-
@ ⚡️2FakTor⚡️
2025-01-21 16:56:24
It turns out that Ubuntu Linux installations of Ubuntu 23.04, 22.04.3 LTS, and installs done since April 2023 that accepted the Snap version update haven't been following Ubuntu's own recommended security best practices for their security pocket configuration for packages.

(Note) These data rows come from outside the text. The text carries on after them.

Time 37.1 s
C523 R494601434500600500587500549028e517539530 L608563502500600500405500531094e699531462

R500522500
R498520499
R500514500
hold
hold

A new Subiquity release [was issued](https://github.com/canonical/subiquity/releases/tag/23.09.1) to fix this problem while those on affected Ubuntu systems already installed are recommended to manually edit their `/etc/apt/sources.list` file.
If you didn't install MiniBolt recently, **you are affected by this bug**, and we need to fix that manually if not we want to install all since cero. Anyway, if you installed Minibolt recently, we recommend you review that.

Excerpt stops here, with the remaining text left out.